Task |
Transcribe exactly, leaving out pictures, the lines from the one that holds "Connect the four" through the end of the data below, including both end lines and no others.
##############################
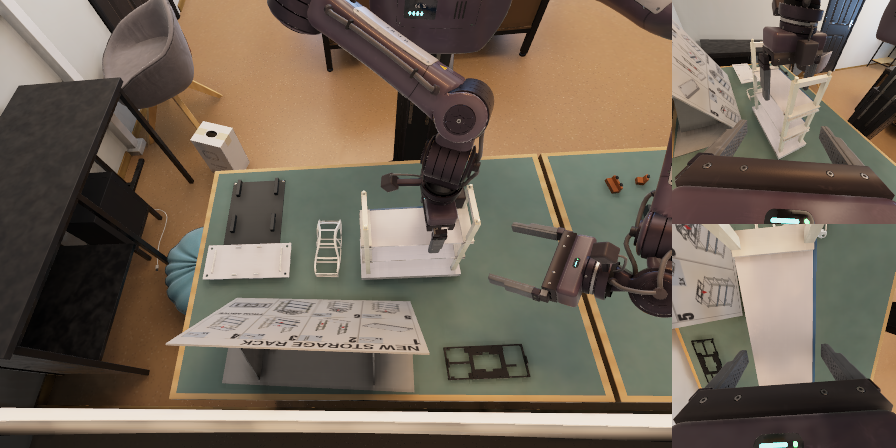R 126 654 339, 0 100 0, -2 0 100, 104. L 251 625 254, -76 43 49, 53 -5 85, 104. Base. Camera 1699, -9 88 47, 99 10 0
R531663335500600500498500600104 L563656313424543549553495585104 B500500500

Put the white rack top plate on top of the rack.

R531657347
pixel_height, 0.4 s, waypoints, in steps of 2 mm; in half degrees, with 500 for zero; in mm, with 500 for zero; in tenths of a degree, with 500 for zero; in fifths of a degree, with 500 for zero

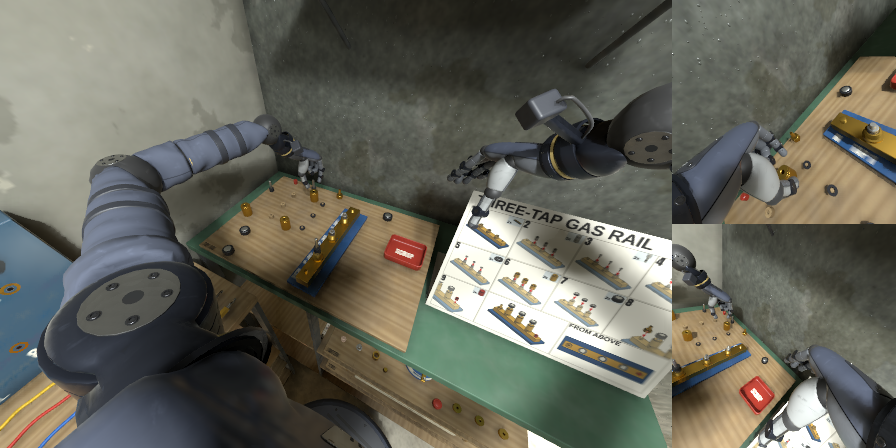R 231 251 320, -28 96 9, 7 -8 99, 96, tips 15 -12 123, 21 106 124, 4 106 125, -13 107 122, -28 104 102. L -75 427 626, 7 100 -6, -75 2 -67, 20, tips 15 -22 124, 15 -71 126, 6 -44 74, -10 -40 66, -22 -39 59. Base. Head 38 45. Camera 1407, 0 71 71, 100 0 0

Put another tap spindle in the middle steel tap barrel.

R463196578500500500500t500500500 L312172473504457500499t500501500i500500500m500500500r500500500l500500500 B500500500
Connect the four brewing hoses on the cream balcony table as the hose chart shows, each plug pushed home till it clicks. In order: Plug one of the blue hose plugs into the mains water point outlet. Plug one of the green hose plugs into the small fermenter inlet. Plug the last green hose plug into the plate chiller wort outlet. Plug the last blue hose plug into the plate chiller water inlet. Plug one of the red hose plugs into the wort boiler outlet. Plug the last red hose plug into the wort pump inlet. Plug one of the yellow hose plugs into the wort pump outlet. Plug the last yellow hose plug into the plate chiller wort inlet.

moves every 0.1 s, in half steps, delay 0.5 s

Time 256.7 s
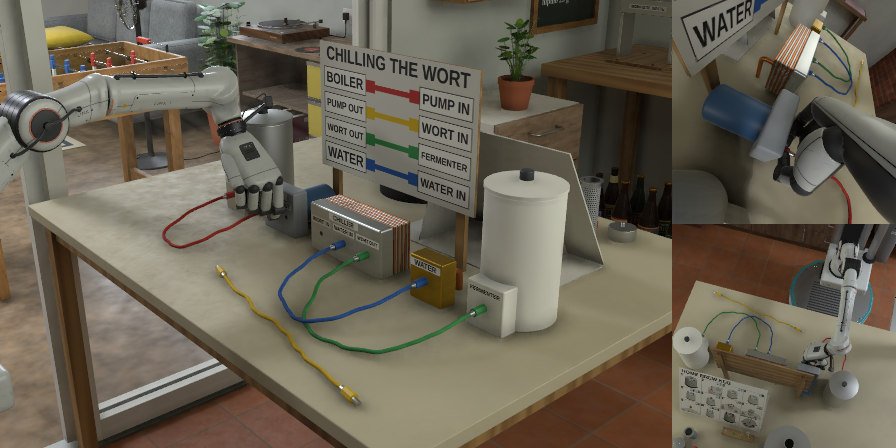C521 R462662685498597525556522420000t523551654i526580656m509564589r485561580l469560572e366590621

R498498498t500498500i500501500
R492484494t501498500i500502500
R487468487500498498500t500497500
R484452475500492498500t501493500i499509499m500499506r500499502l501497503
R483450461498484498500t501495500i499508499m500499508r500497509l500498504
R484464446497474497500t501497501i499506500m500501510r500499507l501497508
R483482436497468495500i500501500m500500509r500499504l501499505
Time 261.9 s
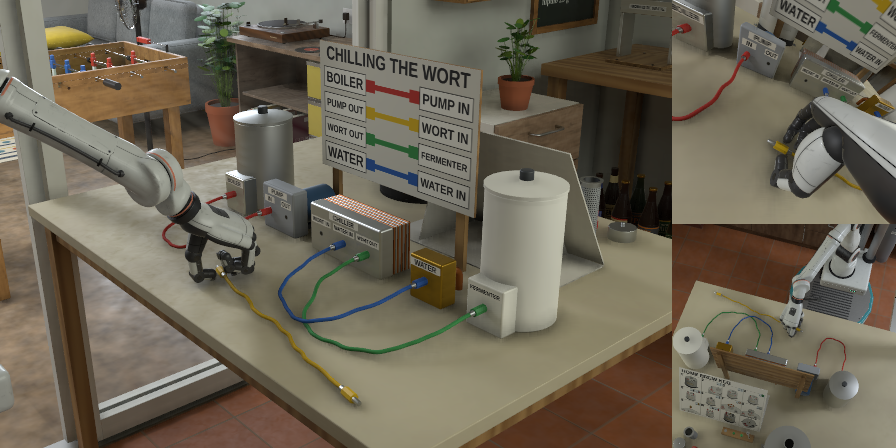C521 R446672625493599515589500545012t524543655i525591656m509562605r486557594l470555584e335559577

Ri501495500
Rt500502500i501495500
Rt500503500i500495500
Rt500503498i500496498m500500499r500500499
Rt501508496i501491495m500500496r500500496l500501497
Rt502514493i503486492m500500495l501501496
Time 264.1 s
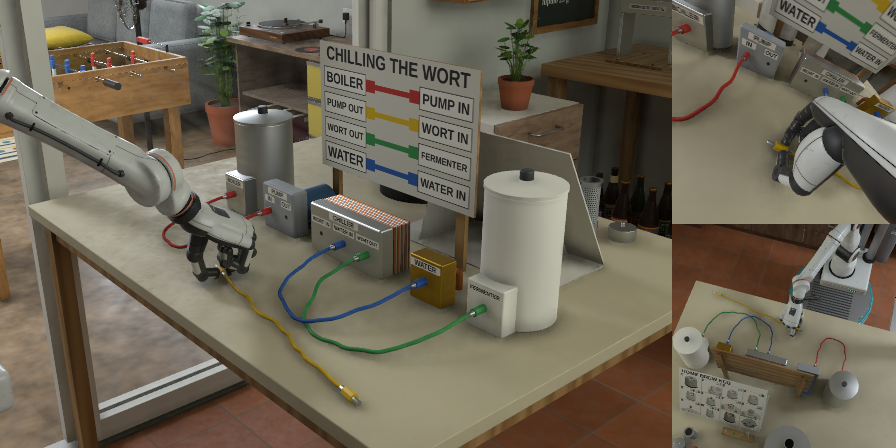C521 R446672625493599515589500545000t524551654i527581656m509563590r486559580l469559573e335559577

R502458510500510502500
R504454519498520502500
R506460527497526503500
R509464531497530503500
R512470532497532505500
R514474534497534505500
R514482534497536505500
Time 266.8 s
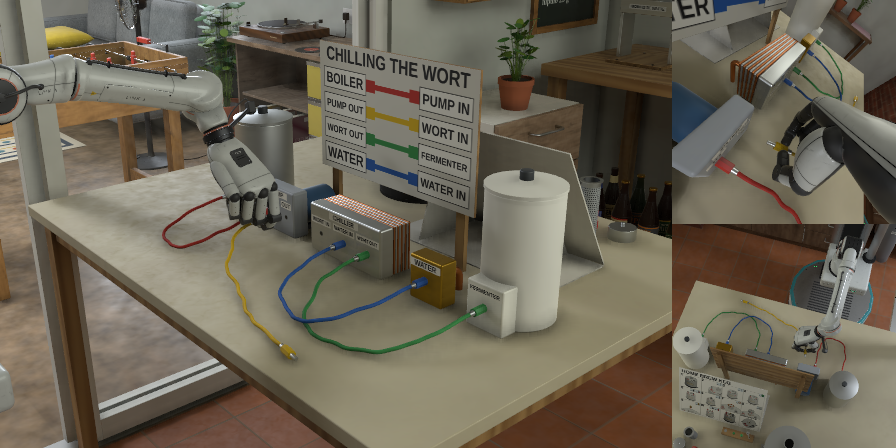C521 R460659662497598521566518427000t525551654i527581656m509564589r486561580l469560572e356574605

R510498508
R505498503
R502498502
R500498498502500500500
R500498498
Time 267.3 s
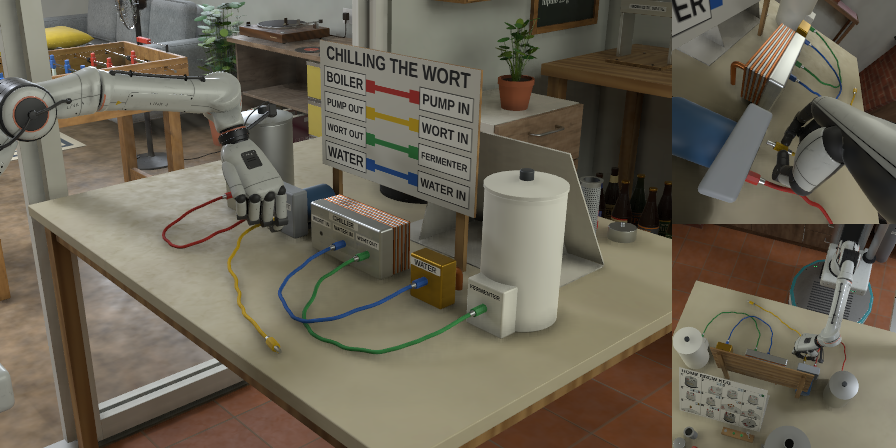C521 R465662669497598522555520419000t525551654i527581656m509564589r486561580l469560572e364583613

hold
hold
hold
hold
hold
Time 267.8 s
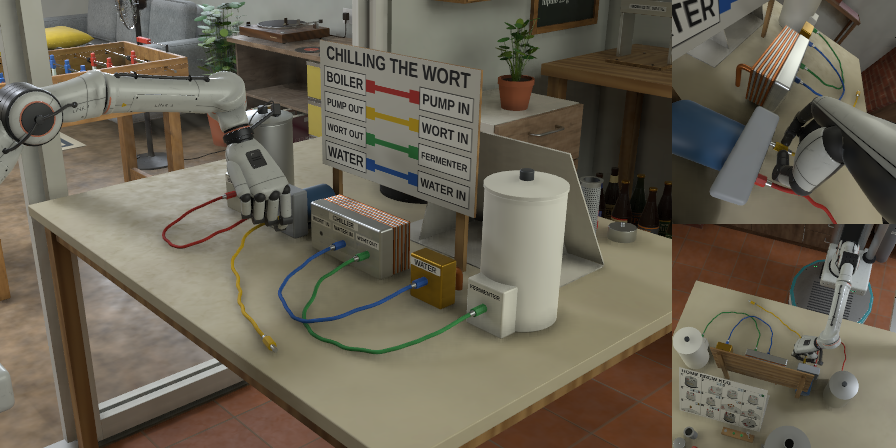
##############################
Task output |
Connect the four brewing hoses on the cream balcony table as the hose chart shows, each plug pushed home till it clicks. In order: Plug one of the blue hose plugs into the mains water point outlet. Plug one of the green hose plugs into the small fermenter inlet. Plug the last green hose plug into the plate chiller wort outlet. Plug the last blue hose plug into the plate chiller water inlet. Plug one of the red hose plugs into the wort boiler outlet. Plug the last red hose plug into the wort pump inlet. Plug one of the yellow hose plugs into the wort pump outlet. Plug the last yellow hose plug into the plate chiller wort inlet.

moves every 0.1 s, in half steps, delay 0.5 s

Time 256.7 s
C521 R462662685498597525556522420000t523551654i526580656m509564589r485561580l469560572e366590621

R498498498t500498500i500501500
R492484494t501498500i500502500
R487468487500498498500t500497500
R484452475500492498500t501493500i499509499m500499506r500499502l501497503
R483450461498484498500t501495500i499508499m500499508r500497509l500498504
R484464446497474497500t501497501i499506500m500501510r500499507l501497508
R483482436497468495500i500501500m500500509r500499504l501499505
Time 261.9 s
C521 R446672625493599515589500545012t524543655i525591656m509562605r486557594l470555584e335559577

Ri501495500
Rt500502500i501495500
Rt500503500i500495500
Rt500503498i500496498m500500499r500500499
Rt501508496i501491495m500500496r500500496l500501497
Rt502514493i503486492m500500495l501501496
Time 264.1 s
C521 R446672625493599515589500545000t524551654i527581656m509563590r486559580l469559573e335559577

R502458510500510502500
R504454519498520502500
R506460527497526503500
R509464531497530503500
R512470532497532505500
R514474534497534505500
R514482534497536505500
Time 266.8 s
C521 R460659662497598521566518427000t525551654i527581656m509564589r486561580l469560572e356574605

R510498508
R505498503
R502498502
R500498498502500500500
R500498498
Time 267.3 s
C521 R465662669497598522555520419000t525551654i527581656m509564589r486561580l469560572e364583613

hold
hold
hold
hold
hold
Time 267.8 s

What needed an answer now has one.